The breeding of this plant of decorum X griffithianum is open to suspicion. I cannot remember where I got the plant, but no doubt it came from Gable, either as a plant or as seed from Magor in England. Certainly decorum is one of the parents, because its influence is clearly apparent in nearly all the offspring. With equal certainty I can say that its foliage was nothing like decorum, but neither was it what could be expected from a cross with griffithianum. The fact that it flowered copiously when about two feet high would further remove the likelihood of griffithianum blood.

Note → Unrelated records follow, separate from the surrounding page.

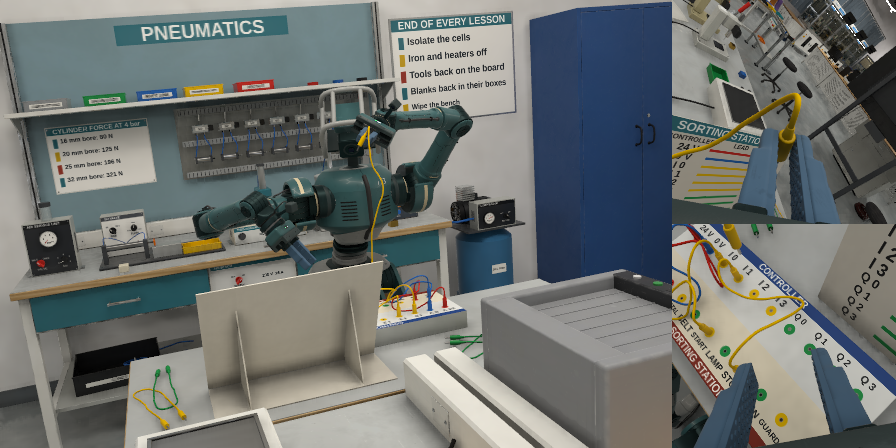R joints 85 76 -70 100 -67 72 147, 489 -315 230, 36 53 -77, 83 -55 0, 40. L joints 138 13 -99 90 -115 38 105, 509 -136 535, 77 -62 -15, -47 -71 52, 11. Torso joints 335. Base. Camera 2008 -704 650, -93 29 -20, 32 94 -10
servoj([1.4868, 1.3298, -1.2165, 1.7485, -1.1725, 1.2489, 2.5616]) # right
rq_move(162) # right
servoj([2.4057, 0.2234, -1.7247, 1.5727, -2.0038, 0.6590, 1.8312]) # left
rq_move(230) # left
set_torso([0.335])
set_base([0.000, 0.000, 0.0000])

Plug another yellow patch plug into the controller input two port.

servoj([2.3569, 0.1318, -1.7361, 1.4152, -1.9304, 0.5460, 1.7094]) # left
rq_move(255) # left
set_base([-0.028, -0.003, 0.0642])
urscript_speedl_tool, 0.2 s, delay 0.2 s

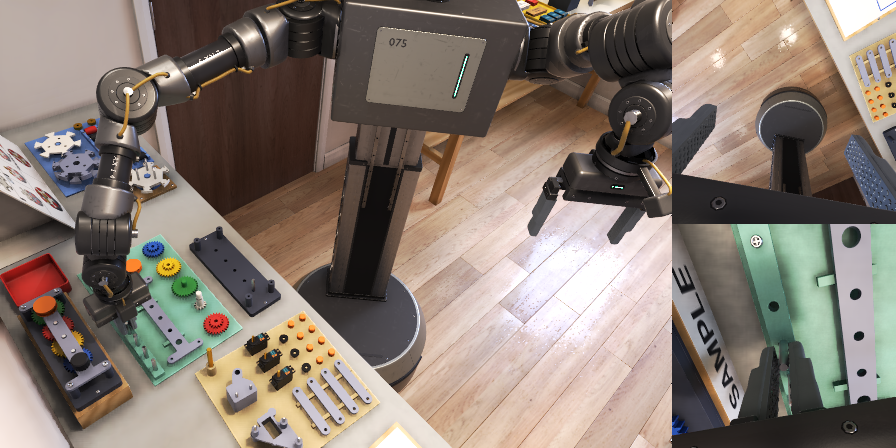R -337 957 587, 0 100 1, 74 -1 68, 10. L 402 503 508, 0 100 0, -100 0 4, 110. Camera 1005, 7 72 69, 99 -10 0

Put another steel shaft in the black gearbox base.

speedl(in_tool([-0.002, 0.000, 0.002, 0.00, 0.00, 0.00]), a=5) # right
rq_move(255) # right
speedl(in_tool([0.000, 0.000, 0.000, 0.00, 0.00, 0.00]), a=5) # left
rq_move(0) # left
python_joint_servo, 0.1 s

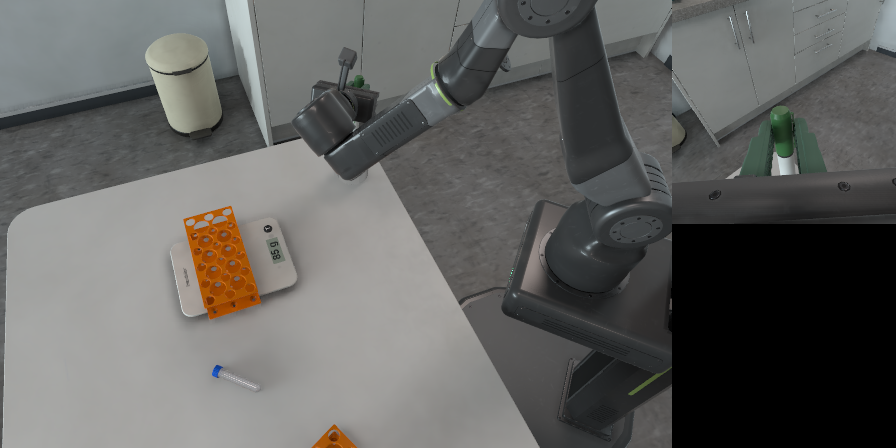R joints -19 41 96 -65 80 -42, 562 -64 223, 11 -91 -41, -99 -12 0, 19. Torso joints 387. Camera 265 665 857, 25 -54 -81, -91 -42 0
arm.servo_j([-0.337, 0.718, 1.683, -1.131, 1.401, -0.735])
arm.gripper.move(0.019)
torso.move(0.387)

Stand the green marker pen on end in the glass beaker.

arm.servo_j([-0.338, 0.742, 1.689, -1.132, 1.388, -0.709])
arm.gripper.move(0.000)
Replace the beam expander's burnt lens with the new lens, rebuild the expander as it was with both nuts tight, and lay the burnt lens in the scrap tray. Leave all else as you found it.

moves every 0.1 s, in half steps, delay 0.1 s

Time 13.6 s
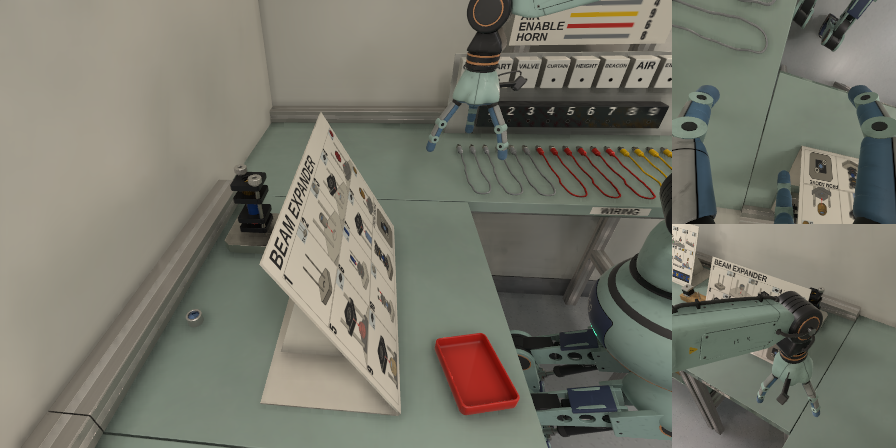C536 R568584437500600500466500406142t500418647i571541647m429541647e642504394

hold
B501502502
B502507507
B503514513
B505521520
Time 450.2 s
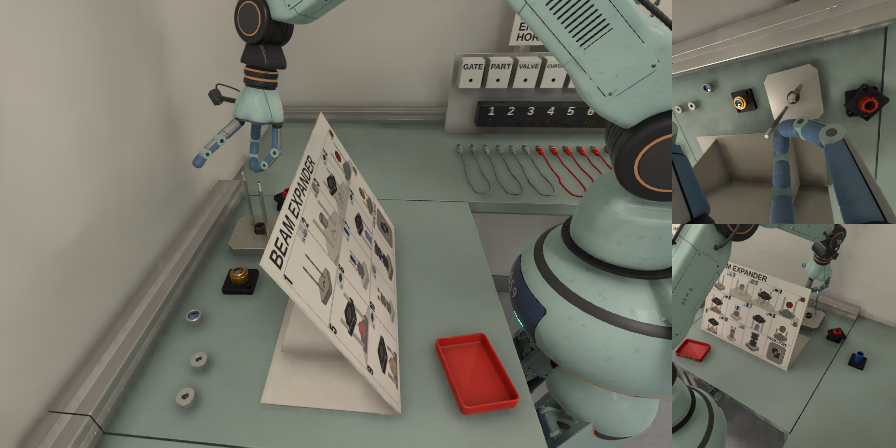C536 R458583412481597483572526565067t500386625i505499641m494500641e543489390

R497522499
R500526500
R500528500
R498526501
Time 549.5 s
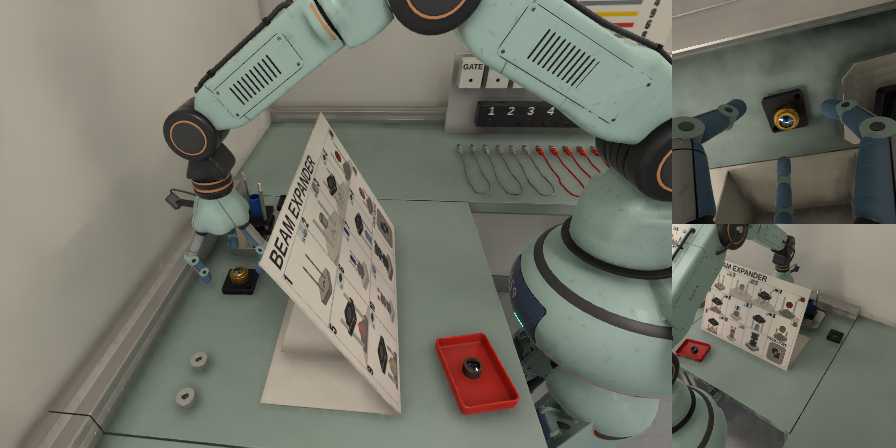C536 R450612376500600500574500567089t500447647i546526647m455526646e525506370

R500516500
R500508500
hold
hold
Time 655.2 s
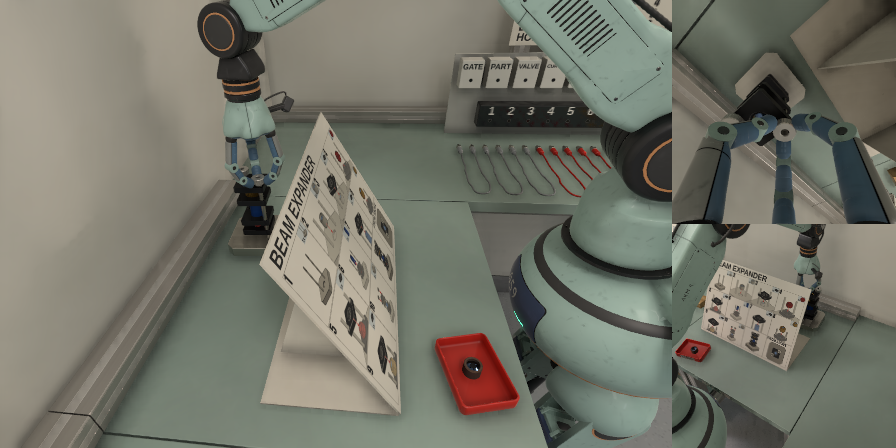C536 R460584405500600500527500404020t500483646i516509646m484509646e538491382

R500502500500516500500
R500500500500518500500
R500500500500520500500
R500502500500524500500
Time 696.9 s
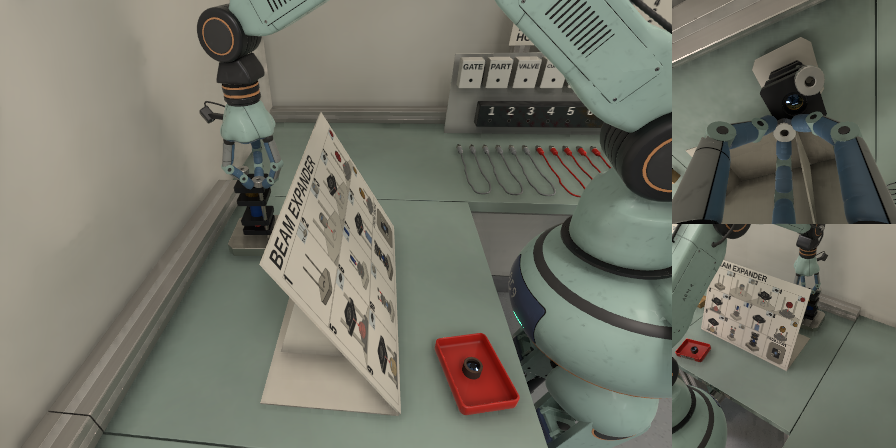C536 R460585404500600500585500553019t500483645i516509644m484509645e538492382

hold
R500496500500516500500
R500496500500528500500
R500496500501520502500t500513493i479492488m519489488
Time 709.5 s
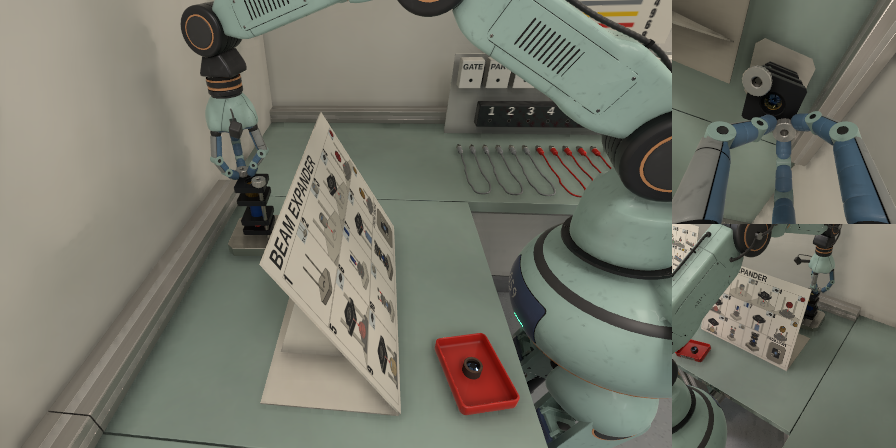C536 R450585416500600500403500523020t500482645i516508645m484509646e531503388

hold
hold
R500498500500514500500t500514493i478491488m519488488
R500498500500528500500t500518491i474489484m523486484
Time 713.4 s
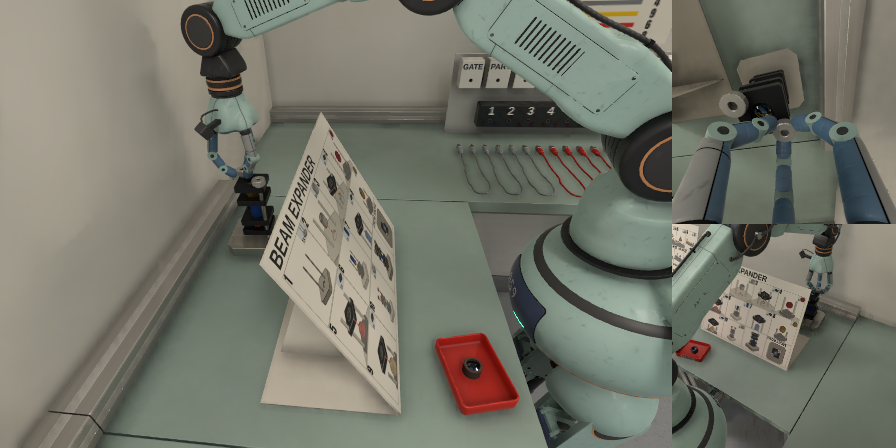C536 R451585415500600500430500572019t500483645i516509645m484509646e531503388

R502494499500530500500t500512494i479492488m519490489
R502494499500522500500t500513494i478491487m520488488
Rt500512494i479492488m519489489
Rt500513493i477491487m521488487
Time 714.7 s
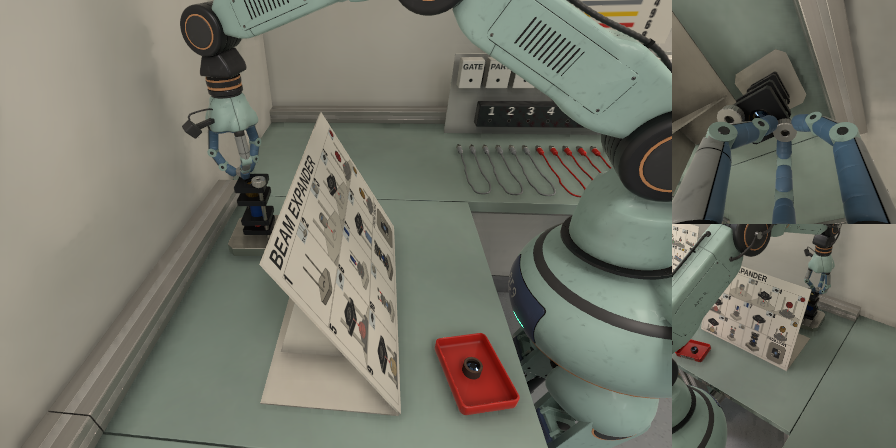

Used subsequently with 'Kettledrum' it gave another fine deep rose form of which I have rooted cuttings, and with 'Purpureum Elegans' a pale violet with very large flowers which I have not seen, but which Gable describes in glowing terms. I do not remember what became of the original parent plant and do not know whether it is still alive. It went under the name 'Dorothea', according to the British rule. If it has a present owner, I should like to secure cuttings of it.
I do not believe there is any rule in genetics which would forbid this advice to breeders. When you have made a successful cross, or have positive knowledge of how one was made, try as many similar crosses as you can think of with both parents separately, and try the same parents again. I am not scoffing at scientific formulae for all my life I have studied science in many of its forms and phases, and have made small contributions to it here and there, but I think the imagination of an artist will prove more potent in this field than the findings of a microscope.